I have searched this in the literature but could not find any reference, so I would like to post it here. Hope this is at the research level.
Assume that
$$
A=\begin{vmatrix}
a_1 & b_1 \\
c_1 & a_2 & b_2 \\
& c_2 & \ddots & \ddots \\
& & \ddots & \ddots & b_{n-1} \\
& & & c_{n-1} & a_n
\end{vmatrix}
$$
where $a_i< 0,\quad 0\leq c_i,b_i\quad \forall i \quad $, $a_1+b_1=0$, $c_{n-1}+a_n=0$ and $c_{i-1}+a_i+b_i=0,\quad 2\leq i\leq n-1$.

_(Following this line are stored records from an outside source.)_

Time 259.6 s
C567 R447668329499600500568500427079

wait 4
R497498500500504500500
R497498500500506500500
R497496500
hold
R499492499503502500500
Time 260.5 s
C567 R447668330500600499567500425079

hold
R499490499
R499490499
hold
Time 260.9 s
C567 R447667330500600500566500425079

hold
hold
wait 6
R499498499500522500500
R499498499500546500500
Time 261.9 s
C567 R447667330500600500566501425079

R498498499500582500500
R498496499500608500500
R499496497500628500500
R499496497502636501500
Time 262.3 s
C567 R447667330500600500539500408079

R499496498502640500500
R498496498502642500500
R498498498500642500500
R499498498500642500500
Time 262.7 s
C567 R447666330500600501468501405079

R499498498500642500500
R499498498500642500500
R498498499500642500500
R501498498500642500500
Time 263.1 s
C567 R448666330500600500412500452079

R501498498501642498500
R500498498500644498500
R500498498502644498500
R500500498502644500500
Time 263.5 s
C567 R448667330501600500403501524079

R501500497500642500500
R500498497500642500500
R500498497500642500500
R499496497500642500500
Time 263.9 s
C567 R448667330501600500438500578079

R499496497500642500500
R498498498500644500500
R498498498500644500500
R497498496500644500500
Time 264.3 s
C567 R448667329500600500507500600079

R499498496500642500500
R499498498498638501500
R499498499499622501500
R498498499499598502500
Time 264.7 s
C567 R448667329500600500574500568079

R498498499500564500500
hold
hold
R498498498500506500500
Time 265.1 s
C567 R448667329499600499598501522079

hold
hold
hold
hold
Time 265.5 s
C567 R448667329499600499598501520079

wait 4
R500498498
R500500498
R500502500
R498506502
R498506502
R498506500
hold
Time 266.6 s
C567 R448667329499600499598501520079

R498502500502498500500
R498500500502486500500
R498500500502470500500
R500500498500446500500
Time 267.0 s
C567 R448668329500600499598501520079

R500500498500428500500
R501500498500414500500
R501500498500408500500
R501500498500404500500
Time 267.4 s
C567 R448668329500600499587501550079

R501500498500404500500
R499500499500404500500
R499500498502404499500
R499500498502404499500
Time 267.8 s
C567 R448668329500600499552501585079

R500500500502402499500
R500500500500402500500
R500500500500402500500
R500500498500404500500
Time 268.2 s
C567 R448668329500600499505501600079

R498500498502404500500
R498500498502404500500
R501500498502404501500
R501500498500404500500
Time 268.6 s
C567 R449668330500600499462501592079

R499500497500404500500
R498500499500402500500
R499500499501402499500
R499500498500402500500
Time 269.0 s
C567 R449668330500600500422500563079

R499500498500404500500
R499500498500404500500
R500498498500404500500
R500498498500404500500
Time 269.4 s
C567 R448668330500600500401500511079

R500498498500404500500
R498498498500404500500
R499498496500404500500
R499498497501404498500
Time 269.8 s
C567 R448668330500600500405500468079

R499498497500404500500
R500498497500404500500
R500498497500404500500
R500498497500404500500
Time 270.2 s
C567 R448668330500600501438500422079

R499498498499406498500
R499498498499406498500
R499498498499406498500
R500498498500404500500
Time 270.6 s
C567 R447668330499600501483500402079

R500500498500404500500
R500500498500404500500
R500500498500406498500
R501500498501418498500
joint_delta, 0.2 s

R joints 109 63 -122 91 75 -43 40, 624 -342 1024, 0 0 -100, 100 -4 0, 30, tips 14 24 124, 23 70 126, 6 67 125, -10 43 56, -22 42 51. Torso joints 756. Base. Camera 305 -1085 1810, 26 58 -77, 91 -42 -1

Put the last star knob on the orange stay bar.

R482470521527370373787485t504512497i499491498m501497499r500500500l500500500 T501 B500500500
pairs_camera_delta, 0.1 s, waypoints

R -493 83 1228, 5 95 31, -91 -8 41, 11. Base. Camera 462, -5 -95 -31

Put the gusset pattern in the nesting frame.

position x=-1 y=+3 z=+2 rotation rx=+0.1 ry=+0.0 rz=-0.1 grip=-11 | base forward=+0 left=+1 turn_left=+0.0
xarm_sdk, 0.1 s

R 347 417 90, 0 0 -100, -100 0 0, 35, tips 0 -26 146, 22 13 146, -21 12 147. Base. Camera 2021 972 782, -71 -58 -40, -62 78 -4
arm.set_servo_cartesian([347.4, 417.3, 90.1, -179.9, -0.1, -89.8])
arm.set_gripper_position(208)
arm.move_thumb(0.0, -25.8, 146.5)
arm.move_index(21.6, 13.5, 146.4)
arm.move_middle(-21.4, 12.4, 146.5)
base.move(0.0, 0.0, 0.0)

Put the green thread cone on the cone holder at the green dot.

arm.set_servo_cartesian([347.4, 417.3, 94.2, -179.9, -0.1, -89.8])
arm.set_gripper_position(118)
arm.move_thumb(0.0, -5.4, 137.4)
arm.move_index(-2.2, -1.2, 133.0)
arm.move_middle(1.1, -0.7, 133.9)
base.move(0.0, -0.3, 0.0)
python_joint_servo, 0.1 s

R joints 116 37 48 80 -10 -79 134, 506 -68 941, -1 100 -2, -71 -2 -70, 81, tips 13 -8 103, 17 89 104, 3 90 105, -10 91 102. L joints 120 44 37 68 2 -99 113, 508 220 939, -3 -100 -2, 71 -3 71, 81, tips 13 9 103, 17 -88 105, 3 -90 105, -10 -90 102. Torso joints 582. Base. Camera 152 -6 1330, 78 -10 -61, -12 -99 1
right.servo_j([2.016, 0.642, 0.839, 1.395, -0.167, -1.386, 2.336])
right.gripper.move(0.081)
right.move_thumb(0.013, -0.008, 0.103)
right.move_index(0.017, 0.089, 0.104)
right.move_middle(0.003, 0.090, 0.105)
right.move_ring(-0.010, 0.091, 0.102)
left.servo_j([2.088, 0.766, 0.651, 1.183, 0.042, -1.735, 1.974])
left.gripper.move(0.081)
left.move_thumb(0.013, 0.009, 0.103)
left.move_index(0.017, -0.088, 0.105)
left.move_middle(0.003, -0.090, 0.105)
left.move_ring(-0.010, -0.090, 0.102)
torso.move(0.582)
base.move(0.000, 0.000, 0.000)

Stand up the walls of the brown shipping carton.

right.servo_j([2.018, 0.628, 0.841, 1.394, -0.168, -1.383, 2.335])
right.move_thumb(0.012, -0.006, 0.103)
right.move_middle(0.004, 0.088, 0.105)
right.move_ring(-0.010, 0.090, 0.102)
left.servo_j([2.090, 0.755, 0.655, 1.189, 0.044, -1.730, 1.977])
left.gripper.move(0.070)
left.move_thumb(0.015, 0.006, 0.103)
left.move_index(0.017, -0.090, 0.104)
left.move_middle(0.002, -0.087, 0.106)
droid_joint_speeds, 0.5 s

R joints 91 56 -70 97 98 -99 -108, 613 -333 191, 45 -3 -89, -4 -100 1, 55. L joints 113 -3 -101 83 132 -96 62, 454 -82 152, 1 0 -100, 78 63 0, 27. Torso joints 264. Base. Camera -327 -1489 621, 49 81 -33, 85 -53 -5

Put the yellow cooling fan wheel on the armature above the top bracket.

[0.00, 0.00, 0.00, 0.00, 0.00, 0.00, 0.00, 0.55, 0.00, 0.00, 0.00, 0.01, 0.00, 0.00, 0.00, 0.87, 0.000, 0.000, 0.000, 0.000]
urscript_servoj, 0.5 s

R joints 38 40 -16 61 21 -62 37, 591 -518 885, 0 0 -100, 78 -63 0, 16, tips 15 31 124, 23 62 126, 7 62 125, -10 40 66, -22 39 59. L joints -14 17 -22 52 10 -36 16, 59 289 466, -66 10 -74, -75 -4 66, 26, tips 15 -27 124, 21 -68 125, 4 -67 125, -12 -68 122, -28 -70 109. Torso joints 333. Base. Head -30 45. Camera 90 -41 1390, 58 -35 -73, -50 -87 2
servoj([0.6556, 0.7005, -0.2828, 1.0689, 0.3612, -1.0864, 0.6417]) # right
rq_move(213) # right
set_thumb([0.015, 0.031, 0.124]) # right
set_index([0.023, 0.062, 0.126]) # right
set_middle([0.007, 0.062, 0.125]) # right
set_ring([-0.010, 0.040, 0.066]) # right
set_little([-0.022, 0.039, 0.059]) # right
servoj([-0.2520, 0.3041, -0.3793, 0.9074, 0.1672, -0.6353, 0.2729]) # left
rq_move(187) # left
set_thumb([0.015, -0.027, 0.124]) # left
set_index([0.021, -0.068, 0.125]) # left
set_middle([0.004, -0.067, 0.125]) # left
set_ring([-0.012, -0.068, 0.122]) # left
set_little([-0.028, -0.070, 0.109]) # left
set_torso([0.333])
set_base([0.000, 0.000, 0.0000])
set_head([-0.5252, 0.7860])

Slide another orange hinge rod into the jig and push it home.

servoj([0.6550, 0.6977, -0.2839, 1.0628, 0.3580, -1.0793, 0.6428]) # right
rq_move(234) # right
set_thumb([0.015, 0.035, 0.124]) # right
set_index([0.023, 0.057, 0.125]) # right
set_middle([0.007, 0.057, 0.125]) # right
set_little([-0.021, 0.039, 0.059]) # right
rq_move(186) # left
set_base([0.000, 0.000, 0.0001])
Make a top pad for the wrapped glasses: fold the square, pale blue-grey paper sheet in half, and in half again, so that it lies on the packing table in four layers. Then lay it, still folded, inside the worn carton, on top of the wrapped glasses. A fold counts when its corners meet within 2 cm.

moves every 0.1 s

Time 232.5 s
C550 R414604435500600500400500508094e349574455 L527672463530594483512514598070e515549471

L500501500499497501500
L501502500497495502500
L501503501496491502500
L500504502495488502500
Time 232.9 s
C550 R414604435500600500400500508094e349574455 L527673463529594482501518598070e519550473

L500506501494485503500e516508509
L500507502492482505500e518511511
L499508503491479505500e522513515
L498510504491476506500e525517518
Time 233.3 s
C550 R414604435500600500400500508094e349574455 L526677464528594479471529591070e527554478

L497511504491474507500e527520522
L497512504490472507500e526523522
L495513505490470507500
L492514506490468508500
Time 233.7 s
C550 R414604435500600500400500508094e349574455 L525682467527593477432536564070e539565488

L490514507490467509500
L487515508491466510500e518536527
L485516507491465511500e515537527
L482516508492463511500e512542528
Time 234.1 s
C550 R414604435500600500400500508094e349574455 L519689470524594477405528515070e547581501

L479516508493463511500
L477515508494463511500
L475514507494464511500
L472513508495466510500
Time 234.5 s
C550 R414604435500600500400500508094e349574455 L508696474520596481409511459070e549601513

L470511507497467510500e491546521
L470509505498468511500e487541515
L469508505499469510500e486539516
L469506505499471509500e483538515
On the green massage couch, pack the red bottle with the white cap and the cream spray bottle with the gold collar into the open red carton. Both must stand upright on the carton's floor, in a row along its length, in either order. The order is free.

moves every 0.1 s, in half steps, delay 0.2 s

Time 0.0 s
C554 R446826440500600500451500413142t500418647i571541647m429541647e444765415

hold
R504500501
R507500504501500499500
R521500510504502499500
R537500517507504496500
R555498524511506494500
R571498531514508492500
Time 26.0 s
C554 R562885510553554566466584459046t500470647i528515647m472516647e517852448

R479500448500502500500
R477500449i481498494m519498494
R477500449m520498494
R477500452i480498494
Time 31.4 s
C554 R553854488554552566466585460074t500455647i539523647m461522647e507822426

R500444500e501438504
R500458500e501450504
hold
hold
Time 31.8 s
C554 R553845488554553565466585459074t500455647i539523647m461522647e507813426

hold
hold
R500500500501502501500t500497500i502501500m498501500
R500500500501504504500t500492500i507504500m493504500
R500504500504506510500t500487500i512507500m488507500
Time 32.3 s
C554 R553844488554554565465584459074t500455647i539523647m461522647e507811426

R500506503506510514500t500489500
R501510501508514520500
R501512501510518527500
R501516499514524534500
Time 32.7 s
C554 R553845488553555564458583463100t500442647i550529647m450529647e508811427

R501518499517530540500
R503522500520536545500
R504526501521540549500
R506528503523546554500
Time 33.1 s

My test using matlab with random matrices and they all diagonalizable. This makes me believe that $A$ should be diagonalizable, however, I have not found a simple proof for it.
My question here is : is $A$ diagonalizable ? can we find a "simple" proof for it? Thank you for your time!
Best Answer
Counterexample:
$$ \begin{bmatrix} -1 & 1 & 0 & 0\\ 0 & -1 & 1 & 0\\ 0 & 0 & -2 & 2\\ 0 & 0 & 2 & -2 \end{bmatrix} $$ is defective: its eigenvalues are $-1,-1, 0, -4$ (it is block triangular, so its eigenvalues are those of the $2\times 2$ blocks on the diagonal), but $A+I$ has rank 3.
Strategy to construct it:
(added to the answer on request of @EmilioPisanty)
My first thought was: let's take all the $c_k$ equal to $0$ and make a Jordan block $$ \begin{bmatrix} -1 & 1 \\ & -1 & 1\\ && \ddots & \ddots \\ &&& -1 \end{bmatrix}. $$ This almost works, but the last row has to be adjusted to satisfy the zero-sum condition. My idea was adjusting it by adding rows and columns (but the other natural idea of changing $c_{n-1}$ only can be made to work, too; see below). It is a known fact that if $T_{11}$ and $T_{22}$ have no eigenvalues in common, then $ \begin{bmatrix} T_{11} & T_{12}\\ 0 & T_{22} \end{bmatrix} $ and $ \begin{bmatrix} T_{11} & 0\\ 0 & T_{22} \end{bmatrix} $ are similar (proof: $$ \begin{bmatrix} I & X\\ 0 & I \end{bmatrix} \begin{bmatrix} T_{11} & T_{12}\\ 0 & T_{22} \end{bmatrix} \begin{bmatrix} I & X\\ 0 & I \end{bmatrix}^{-1} = \begin{bmatrix} T_{11} & T_{12}+XT_{22}-T_{11}X\\ 0 & T_{22} \end{bmatrix}, $$ and the Sylvester equation $T_{11}X-XT_{22}=T_{12}$ is solvable whenever $T_{11}$ and $T_{22}$ have disjoint spectra).
So I just took $T_{11}$ a Jordan block, $T_{22}$ any matrix with no eigenvalues in common with it, and I knew that the resulting matrix had to have a Jordan block, too, no matter what $T_{12}$ was.
Alternate idea
Let's adjust the Jordan block by making the minimum possible change: alter $c_{n-1}$: $$A= \begin{bmatrix} -1 & 1 \\ & -1 & 1\\ && \ddots & \ddots \\ &&& -1 & 1\\ &&&& -1 & 1\\ &&&&1 & -1 \end{bmatrix}. $$ This matrix is still block triangular, so its eigenvalues are $n-2$ times $-1$, and then whatever the eigenvalues of $\begin{bmatrix}-1 & 1\\ 1 & -1\end{bmatrix}$ are. Does it still have a Jordan block, or is it diagonalizable? I guess it probably has a Jordan block: matrices with a Jordan block have more degrees of freedom, so I expect them to be "generic" among the matrices with multiple eigenvalues. Let's just throw it into Wolfram Alpha to check and hope it works. Bingo! Oh, wait, in retrospect it is obvious that it works, because $A+I$ has clearly rank $n-1$.